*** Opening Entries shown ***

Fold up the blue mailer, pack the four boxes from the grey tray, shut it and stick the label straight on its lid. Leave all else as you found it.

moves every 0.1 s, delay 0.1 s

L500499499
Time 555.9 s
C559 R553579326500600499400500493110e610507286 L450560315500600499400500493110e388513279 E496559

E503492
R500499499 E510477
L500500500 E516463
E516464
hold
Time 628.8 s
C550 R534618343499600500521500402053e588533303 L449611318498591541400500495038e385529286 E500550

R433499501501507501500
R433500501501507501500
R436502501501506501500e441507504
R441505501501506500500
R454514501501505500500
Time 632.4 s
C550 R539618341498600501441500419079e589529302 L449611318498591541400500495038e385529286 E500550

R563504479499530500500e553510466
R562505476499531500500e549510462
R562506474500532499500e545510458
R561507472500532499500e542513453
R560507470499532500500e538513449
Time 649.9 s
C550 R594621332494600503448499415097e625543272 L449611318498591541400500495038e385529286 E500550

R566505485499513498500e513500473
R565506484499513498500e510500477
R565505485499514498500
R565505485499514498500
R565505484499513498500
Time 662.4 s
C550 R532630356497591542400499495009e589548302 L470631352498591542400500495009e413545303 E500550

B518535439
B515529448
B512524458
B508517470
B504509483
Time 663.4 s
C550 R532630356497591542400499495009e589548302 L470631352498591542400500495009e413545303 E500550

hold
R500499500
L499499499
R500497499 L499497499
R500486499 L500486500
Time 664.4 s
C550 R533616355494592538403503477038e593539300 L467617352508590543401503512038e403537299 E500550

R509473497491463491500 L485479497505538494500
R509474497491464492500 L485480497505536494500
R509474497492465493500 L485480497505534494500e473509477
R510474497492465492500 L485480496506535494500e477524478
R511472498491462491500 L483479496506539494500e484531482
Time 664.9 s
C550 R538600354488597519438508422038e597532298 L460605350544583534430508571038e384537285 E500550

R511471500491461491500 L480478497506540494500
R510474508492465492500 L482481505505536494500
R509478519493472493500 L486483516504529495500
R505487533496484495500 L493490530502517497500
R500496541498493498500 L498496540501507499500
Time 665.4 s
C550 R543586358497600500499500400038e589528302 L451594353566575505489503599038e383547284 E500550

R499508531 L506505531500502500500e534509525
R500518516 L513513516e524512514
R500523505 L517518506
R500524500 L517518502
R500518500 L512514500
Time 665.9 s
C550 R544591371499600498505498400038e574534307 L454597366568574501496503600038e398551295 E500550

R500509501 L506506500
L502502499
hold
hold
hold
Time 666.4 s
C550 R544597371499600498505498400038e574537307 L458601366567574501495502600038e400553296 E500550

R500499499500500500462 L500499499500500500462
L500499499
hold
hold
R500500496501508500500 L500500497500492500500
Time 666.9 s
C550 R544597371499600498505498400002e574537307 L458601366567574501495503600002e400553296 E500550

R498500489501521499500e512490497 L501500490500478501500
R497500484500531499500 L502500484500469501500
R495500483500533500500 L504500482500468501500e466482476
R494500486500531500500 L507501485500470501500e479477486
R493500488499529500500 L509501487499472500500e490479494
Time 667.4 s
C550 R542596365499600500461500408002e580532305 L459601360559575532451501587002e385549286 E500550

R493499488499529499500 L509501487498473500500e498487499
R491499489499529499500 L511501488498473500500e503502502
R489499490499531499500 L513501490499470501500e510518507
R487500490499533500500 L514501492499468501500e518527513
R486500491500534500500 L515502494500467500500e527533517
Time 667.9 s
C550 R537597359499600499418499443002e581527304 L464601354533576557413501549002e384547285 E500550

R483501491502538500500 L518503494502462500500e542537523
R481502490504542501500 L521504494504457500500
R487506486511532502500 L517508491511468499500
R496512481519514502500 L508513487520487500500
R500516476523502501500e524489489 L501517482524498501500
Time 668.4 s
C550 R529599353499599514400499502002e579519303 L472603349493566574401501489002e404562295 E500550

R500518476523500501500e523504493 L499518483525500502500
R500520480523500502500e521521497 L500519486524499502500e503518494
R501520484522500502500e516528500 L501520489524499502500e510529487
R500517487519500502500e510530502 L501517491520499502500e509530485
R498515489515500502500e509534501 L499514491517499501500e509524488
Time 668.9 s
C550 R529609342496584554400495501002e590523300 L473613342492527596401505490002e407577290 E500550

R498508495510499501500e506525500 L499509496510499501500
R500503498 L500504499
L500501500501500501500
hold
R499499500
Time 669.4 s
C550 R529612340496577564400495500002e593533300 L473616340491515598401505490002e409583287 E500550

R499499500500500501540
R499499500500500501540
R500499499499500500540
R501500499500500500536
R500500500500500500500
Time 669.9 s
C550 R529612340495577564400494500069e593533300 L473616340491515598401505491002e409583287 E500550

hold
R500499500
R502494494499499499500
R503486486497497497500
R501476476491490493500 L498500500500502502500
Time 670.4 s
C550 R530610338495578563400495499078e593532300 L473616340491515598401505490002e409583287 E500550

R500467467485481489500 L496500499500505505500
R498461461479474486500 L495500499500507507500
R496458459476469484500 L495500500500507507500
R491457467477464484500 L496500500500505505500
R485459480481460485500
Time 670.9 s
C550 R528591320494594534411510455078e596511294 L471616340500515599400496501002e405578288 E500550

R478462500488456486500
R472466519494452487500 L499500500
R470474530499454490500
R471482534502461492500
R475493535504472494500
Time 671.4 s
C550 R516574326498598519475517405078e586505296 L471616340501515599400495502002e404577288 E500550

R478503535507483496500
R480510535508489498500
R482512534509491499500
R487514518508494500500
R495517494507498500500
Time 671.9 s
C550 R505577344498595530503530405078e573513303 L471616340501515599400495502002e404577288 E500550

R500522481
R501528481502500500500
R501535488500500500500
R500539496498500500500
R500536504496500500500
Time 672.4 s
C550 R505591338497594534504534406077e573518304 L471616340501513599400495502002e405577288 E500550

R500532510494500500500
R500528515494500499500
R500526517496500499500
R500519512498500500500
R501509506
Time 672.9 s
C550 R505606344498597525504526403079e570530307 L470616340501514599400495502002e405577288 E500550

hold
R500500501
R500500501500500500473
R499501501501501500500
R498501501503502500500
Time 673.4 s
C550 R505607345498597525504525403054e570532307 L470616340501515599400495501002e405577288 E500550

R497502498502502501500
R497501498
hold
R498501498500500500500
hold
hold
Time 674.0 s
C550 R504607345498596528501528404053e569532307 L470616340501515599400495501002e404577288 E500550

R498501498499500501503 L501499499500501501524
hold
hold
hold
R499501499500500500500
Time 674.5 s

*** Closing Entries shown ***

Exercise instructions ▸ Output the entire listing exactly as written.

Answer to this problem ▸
Fold up the blue mailer, pack the four boxes from the grey tray, shut it and stick the label straight on its lid. Leave all else as you found it.

moves every 0.1 s, delay 0.1 s

L500499499
Time 555.9 s
C559 R553579326500600499400500493110e610507286 L450560315500600499400500493110e388513279 E496559

E503492
R500499499 E510477
L500500500 E516463
E516464
hold
Time 628.8 s
C550 R534618343499600500521500402053e588533303 L449611318498591541400500495038e385529286 E500550

R433499501501507501500
R433500501501507501500
R436502501501506501500e441507504
R441505501501506500500
R454514501501505500500
Time 632.4 s
C550 R539618341498600501441500419079e589529302 L449611318498591541400500495038e385529286 E500550

R563504479499530500500e553510466
R562505476499531500500e549510462
R562506474500532499500e545510458
R561507472500532499500e542513453
R560507470499532500500e538513449
Time 649.9 s
C550 R594621332494600503448499415097e625543272 L449611318498591541400500495038e385529286 E500550

R566505485499513498500e513500473
R565506484499513498500e510500477
R565505485499514498500
R565505485499514498500
R565505484499513498500
Time 662.4 s
C550 R532630356497591542400499495009e589548302 L470631352498591542400500495009e413545303 E500550

B518535439
B515529448
B512524458
B508517470
B504509483
Time 663.4 s
C550 R532630356497591542400499495009e589548302 L470631352498591542400500495009e413545303 E500550

hold
R500499500
L499499499
R500497499 L499497499
R500486499 L500486500
Time 664.4 s
C550 R533616355494592538403503477038e593539300 L467617352508590543401503512038e403537299 E500550

R509473497491463491500 L485479497505538494500
R509474497491464492500 L485480497505536494500
R509474497492465493500 L485480497505534494500e473509477
R510474497492465492500 L485480496506535494500e477524478
R511472498491462491500 L483479496506539494500e484531482
Time 664.9 s
C550 R538600354488597519438508422038e597532298 L460605350544583534430508571038e384537285 E500550

R511471500491461491500 L480478497506540494500
R510474508492465492500 L482481505505536494500
R509478519493472493500 L486483516504529495500
R505487533496484495500 L493490530502517497500
R500496541498493498500 L498496540501507499500
Time 665.4 s
C550 R543586358497600500499500400038e589528302 L451594353566575505489503599038e383547284 E500550

R499508531 L506505531500502500500e534509525
R500518516 L513513516e524512514
R500523505 L517518506
R500524500 L517518502
R500518500 L512514500
Time 665.9 s
C550 R544591371499600498505498400038e574534307 L454597366568574501496503600038e398551295 E500550

R500509501 L506506500
L502502499
hold
hold
hold
Time 666.4 s
C550 R544597371499600498505498400038e574537307 L458601366567574501495502600038e400553296 E500550

R500499499500500500462 L500499499500500500462
L500499499
hold
hold
R500500496501508500500 L500500497500492500500
Time 666.9 s
C550 R544597371499600498505498400002e574537307 L458601366567574501495503600002e400553296 E500550

R498500489501521499500e512490497 L501500490500478501500
R497500484500531499500 L502500484500469501500
R495500483500533500500 L504500482500468501500e466482476
R494500486500531500500 L507501485500470501500e479477486
R493500488499529500500 L509501487499472500500e490479494
Time 667.4 s
C550 R542596365499600500461500408002e580532305 L459601360559575532451501587002e385549286 E500550

R493499488499529499500 L509501487498473500500e498487499
R491499489499529499500 L511501488498473500500e503502502
R489499490499531499500 L513501490499470501500e510518507
R487500490499533500500 L514501492499468501500e518527513
R486500491500534500500 L515502494500467500500e527533517
Time 667.9 s
C550 R537597359499600499418499443002e581527304 L464601354533576557413501549002e384547285 E500550

R483501491502538500500 L518503494502462500500e542537523
R481502490504542501500 L521504494504457500500
R487506486511532502500 L517508491511468499500
R496512481519514502500 L508513487520487500500
R500516476523502501500e524489489 L501517482524498501500
Time 668.4 s
C550 R529599353499599514400499502002e579519303 L472603349493566574401501489002e404562295 E500550

R500518476523500501500e523504493 L499518483525500502500
R500520480523500502500e521521497 L500519486524499502500e503518494
R501520484522500502500e516528500 L501520489524499502500e510529487
R500517487519500502500e510530502 L501517491520499502500e509530485
R498515489515500502500e509534501 L499514491517499501500e509524488
Time 668.9 s
C550 R529609342496584554400495501002e590523300 L473613342492527596401505490002e407577290 E500550

R498508495510499501500e506525500 L499509496510499501500
R500503498 L500504499
L500501500501500501500
hold
R499499500
Time 669.4 s
C550 R529612340496577564400495500002e593533300 L473616340491515598401505490002e409583287 E500550

R499499500500500501540
R499499500500500501540
R500499499499500500540
R501500499500500500536
R500500500500500500500
Time 669.9 s
C550 R529612340495577564400494500069e593533300 L473616340491515598401505491002e409583287 E500550

hold
R500499500
R502494494499499499500
R503486486497497497500
R501476476491490493500 L498500500500502502500
Time 670.4 s
C550 R530610338495578563400495499078e593532300 L473616340491515598401505490002e409583287 E500550

R500467467485481489500 L496500499500505505500
R498461461479474486500 L495500499500507507500
R496458459476469484500 L495500500500507507500
R491457467477464484500 L496500500500505505500
R485459480481460485500
Time 670.9 s
C550 R528591320494594534411510455078e596511294 L471616340500515599400496501002e405578288 E500550

R478462500488456486500
R472466519494452487500 L499500500
R470474530499454490500
R471482534502461492500
R475493535504472494500
Time 671.4 s
C550 R516574326498598519475517405078e586505296 L471616340501515599400495502002e404577288 E500550

R478503535507483496500
R480510535508489498500
R482512534509491499500
R487514518508494500500
R495517494507498500500
Time 671.9 s
C550 R505577344498595530503530405078e573513303 L471616340501515599400495502002e404577288 E500550

R500522481
R501528481502500500500
R501535488500500500500
R500539496498500500500
R500536504496500500500
Time 672.4 s
C550 R505591338497594534504534406077e573518304 L471616340501513599400495502002e405577288 E500550

R500532510494500500500
R500528515494500499500
R500526517496500499500
R500519512498500500500
R501509506
Time 672.9 s
C550 R505606344498597525504526403079e570530307 L470616340501514599400495502002e405577288 E500550

hold
R500500501
R500500501500500500473
R499501501501501500500
R498501501503502500500
Time 673.4 s
C550 R505607345498597525504525403054e570532307 L470616340501515599400495501002e405577288 E500550

R497502498502502501500
R497501498
hold
R498501498500500500500
hold
hold
Time 674.0 s
C550 R504607345498596528501528404053e569532307 L470616340501515599400495501002e404577288 E500550

R498501498499500501503 L501499499500501501524
hold
hold
hold
R499501499500500500500
Time 674.5 s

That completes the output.